Illumination Pattern Design with Deep Learning for Single-Shot Fourier Ptychographic Microscopy

TL;DR

This paper introduces a deep learning method to optimize illumination patterns for Fourier ptychographic microscopy, enabling single-shot high-resolution imaging and significantly reducing acquisition time for biological applications.

Contribution

It presents a novel deep learning approach that jointly optimizes illumination patterns and reconstruction parameters for single-shot Fourier ptychography.

Findings

Achieved 69-fold reduction in acquisition time.

Enabled high-resolution imaging with a single shot.

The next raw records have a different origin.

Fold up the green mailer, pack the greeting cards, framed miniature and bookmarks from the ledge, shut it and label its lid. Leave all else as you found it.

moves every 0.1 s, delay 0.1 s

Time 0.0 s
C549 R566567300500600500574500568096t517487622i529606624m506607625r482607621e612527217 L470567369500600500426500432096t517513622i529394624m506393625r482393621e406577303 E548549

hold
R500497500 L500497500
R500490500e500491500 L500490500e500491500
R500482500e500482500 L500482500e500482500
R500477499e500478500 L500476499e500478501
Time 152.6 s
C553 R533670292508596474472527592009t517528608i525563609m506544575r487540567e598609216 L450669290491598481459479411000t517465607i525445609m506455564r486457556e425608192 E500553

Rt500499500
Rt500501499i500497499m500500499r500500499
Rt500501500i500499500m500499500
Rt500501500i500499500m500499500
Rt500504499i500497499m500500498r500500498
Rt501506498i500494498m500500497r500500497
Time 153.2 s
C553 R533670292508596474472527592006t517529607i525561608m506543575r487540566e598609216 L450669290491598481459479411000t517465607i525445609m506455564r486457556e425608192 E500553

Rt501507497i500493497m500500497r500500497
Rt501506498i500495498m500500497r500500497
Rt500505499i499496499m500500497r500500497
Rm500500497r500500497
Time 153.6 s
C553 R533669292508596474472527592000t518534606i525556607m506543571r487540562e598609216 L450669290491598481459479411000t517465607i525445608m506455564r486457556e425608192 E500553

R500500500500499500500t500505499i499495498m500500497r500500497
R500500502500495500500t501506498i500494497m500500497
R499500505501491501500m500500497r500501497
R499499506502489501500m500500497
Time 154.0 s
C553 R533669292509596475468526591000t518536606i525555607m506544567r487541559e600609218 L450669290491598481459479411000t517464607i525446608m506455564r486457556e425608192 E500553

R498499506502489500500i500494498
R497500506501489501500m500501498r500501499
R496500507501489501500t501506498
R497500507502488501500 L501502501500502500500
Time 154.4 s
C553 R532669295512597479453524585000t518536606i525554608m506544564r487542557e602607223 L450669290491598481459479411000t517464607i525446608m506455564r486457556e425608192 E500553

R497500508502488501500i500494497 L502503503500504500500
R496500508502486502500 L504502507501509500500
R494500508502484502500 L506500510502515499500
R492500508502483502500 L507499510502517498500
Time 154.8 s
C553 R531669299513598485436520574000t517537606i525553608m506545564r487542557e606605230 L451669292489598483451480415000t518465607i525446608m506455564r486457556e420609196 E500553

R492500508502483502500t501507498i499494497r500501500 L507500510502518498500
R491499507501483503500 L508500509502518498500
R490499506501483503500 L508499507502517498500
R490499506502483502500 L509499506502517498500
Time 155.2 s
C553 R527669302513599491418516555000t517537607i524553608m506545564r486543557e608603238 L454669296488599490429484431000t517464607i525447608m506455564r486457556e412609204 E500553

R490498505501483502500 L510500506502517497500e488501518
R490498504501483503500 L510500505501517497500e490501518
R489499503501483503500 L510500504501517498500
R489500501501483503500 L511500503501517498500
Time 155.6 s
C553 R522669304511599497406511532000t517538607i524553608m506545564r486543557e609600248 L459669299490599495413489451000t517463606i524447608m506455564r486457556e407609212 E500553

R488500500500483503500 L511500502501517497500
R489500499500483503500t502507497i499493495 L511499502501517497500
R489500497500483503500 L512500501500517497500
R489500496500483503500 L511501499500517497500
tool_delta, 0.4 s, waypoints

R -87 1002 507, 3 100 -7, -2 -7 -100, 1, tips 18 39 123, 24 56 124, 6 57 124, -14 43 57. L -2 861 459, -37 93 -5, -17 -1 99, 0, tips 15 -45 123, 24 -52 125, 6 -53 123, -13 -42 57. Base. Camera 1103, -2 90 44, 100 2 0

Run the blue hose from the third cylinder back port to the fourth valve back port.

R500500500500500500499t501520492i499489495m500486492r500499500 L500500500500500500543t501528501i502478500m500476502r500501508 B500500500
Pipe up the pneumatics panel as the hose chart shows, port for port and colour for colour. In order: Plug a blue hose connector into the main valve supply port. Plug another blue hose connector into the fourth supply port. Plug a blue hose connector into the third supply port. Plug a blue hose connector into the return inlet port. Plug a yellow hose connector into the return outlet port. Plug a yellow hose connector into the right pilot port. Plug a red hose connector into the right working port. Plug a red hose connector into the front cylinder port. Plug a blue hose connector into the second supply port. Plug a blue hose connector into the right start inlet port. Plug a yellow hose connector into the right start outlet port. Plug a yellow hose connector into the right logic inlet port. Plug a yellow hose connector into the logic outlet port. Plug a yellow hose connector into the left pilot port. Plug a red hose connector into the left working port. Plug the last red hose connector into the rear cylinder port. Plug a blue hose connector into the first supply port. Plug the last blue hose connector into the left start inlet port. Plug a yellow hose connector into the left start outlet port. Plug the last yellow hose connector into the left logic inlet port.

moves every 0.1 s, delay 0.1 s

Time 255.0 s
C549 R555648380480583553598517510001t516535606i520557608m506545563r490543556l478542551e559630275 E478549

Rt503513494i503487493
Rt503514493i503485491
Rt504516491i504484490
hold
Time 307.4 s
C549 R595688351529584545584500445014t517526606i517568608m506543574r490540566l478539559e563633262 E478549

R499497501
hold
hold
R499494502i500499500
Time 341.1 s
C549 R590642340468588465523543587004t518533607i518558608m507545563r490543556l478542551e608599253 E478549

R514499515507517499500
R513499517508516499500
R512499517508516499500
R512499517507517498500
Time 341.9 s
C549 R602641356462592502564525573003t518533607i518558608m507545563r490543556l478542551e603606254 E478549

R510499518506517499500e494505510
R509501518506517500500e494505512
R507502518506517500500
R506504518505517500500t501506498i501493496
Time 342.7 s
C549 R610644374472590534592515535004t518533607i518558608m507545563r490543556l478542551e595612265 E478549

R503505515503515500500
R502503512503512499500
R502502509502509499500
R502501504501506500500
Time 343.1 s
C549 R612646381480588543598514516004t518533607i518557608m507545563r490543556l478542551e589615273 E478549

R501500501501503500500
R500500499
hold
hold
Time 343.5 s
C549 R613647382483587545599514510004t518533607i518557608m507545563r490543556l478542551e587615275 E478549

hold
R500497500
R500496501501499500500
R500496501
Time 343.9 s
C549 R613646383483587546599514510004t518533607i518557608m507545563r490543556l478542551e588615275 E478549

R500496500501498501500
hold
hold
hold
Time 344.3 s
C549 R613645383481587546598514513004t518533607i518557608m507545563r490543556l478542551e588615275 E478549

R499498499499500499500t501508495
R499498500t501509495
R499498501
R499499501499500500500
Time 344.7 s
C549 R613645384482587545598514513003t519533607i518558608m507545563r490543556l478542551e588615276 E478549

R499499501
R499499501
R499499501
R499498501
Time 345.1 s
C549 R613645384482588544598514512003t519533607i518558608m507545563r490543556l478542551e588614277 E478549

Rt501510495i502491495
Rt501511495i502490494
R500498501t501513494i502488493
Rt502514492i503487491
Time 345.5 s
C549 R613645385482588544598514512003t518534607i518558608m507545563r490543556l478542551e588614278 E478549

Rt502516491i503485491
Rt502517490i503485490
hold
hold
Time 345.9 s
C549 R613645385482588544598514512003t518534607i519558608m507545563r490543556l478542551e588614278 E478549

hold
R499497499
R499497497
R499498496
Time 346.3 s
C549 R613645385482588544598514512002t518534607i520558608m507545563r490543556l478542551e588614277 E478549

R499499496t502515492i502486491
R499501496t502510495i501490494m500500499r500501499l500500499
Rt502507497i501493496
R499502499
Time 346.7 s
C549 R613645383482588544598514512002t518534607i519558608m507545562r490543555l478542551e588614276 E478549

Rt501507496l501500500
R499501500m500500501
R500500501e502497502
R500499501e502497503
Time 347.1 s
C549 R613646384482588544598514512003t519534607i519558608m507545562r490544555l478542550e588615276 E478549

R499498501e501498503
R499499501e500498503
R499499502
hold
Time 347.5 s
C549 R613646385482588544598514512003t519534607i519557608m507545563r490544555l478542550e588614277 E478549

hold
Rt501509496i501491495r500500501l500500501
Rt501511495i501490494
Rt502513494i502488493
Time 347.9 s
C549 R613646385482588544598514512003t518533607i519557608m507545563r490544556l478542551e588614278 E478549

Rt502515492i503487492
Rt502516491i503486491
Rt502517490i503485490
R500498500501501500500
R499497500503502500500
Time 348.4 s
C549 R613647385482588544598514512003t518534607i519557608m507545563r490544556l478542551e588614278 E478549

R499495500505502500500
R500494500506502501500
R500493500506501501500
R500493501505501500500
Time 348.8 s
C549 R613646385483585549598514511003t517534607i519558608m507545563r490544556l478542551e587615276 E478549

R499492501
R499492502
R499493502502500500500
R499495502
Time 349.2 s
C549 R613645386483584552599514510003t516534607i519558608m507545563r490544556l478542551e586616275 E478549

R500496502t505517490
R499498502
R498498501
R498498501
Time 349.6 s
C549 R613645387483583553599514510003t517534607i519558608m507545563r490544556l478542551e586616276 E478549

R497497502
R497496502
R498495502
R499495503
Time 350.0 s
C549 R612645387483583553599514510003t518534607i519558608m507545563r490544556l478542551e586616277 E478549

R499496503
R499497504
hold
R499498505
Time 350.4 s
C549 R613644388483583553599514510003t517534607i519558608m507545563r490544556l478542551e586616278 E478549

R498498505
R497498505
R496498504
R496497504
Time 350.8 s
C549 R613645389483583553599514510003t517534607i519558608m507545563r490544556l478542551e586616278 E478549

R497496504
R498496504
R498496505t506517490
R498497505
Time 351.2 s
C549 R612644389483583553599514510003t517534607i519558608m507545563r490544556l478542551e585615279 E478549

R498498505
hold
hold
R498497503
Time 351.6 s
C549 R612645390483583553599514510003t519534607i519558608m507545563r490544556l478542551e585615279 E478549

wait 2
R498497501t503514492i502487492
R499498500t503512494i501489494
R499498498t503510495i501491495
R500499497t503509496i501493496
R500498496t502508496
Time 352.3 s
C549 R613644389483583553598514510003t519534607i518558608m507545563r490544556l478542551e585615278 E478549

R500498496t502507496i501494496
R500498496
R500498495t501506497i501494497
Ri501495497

Demonstrated potential for high-throughput biological imaging.

Abstract

Fourier ptychographic microscopy allows for the collection of images with a high space-bandwidth product at the cost of temporal resolution. In Fourier ptychographic microscopy, the light source of a conventional widefield microscope is replaced with a light-emitting diode (LED) matrix, and multiple images are collected with different LED illumination patterns. From these images, a higher-resolution image can be computationally reconstructed without sacrificing field-of-view. We use deep learning to achieve single-shot imaging without sacrificing the space-bandwidth product, reducing the acquisition time in Fourier ptychographic microscopy by a factor of 69. In our deep learning approach, a training dataset of high-resolution images is used to jointly optimize a single LED illumination pattern with the parameters of a reconstruction algorithm. Our work paves the way for high-throughput imaging in biological studies.